Background of the invention

Electronic equipment normally utilizes a printed circuit board (PCB) for positioning and connecting electronic components, like integrated circuits (IC) . Typically, the placement and soldering of the ICs onto the PCB is an automated process where robots pick components from storage and place them in the pre-programmed position on the PCB. Printed circuit boards for surface mounted components has flat, usually tin, silver or gold plated copper pads without holes, called solder pads, where the components are to be placed. Solder paste, a sticky mixture of flux and tiny solder particles, is first applied to all the solder pads. After initial placement of all of the components, the PCB moves trough a soldering area where the components are soldered to the PCB. In the soldering area the temperature is high enough to melt the solder particles in the solder paste, bonding the component pins to the pads on the circuit board. The surface tension of the molten solder helps keep the components in place, and if the solder pad geometries are correctly designed, surface tension automatically aligns the components on their pads.

Some components (e.g. optical sensors) need to be very well positioned with respect to the PCB or to an object (e.g. optical lens) that subsequently will be positioned in front of the component. E.g. an image sensor and an associated optical lens are to be mounted directly onto a PCB. The PCB has mounting holes for the optical lens.
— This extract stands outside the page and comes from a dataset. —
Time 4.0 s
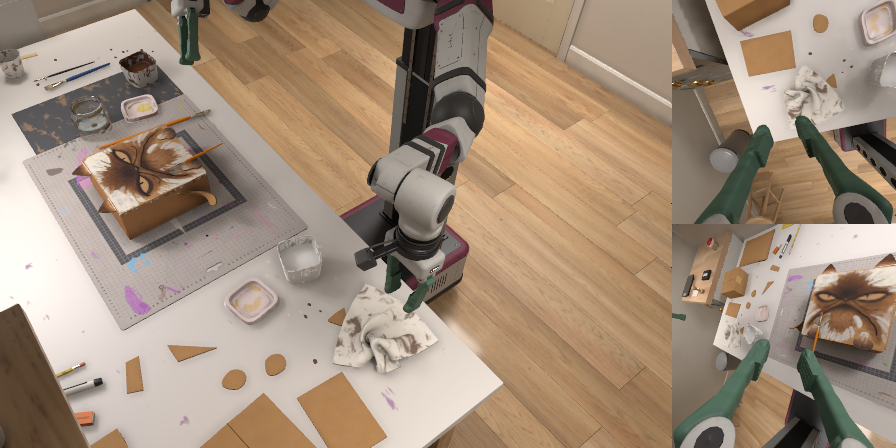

If the sensor is not aligned correctly with the mounting holes in the PCB (and hence the optical lens) the picture quality from the sensor will be less than optimal, and time-consuming adjustments might be necessary. Due to the

very small sizes and pin spacing of Surface mounted devices (SMD) manual handling and component-level repair is extremely difficult, and often uneconomical.
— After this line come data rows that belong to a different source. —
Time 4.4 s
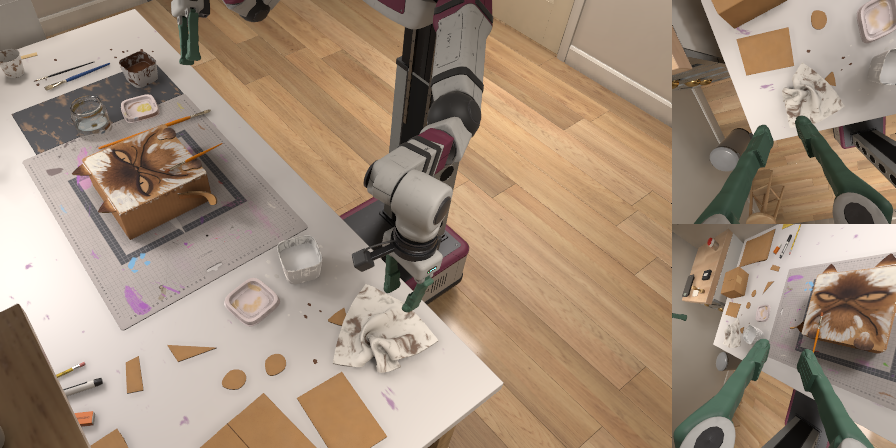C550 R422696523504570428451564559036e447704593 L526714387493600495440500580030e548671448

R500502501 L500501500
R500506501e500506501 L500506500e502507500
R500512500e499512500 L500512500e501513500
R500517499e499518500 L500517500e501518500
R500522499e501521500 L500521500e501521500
During placement of IC components on the printed circuit board and during the following soldering process it is possible for the IC component to move out of its intended position. Even if the IC is glued to the PCB when it is placed on the PCB, it is possible to get misalignment in several directions. As illustrated in figure IA and IB, the IC may be positioned a little off target in both x and y direction, as well as in rotation (the dottet line 34 in figure IA and IB illustrates the perfect position for the component pins) . In addition to this, it is possible for solder to assemble under the pins or soldering points on the IC causing it to be lifted in z direction (up), as illustrated in figure 1C. The IC may well be lifted more in one end than in the other end, resulting in the sensor being tilted as well.

For most ICs, e.g. microprocessors and memory chips, such misalignment would not degrade the performance of the IC as long as the component pins have sufficient contact with the correct solder pads respectively. However, such misalignment will result in severe problems in optical sensor systems. E.g. in systems where an optical sensor and its optical lens are connected to the same PCB, the slightest misalignment of the image sensor will cause severe image deterioration. E.g. if the optical sensor is tilted in respect to the PCB, parts of the optical sensor will be outside the focus plane of the lens .
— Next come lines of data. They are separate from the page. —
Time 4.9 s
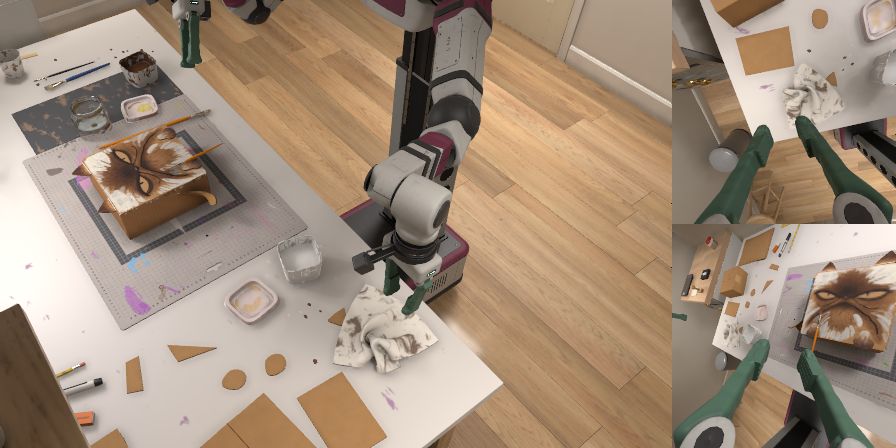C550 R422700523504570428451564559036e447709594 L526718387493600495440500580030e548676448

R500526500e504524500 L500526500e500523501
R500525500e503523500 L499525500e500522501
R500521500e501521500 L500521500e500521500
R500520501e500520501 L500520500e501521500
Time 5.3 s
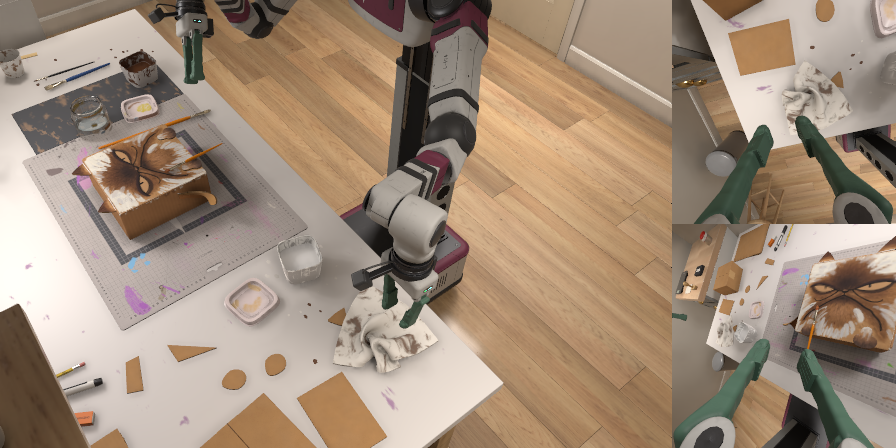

One way of overcoming this problem is to make arrangements that line up or attach the optics directly to the sensor and not to the PCB. However, this way of dealing with the alignment problem is both expensive and complicated.

There are several examples of different soldering jigs for connectors, switches and different electric devices,

but few of these jigs are intended for electronic components mounted on a PCB.

One device intended for preventing components having pins going trough the PCB from being lifted up during the soldering process, is shown in Japanese patent application JP2002261433. This device has no means for guiding or adjusting the position of the component and can only be used for components with pins going trough the PCB.

Another Japanese publication, JP3038089, describes a jig in the form of a frame to be placed around an IC. This solution is intended for surface mounted components and holds the IC in place in the horizontal plane while soldering. However, the soldering jig described can not secure the vertical position, and is not constructed to guide the IC into its correct position. On the contrary, the cavity of the jig is larger than the IC, and it seems like the jig has to be manually mounted on the PCB.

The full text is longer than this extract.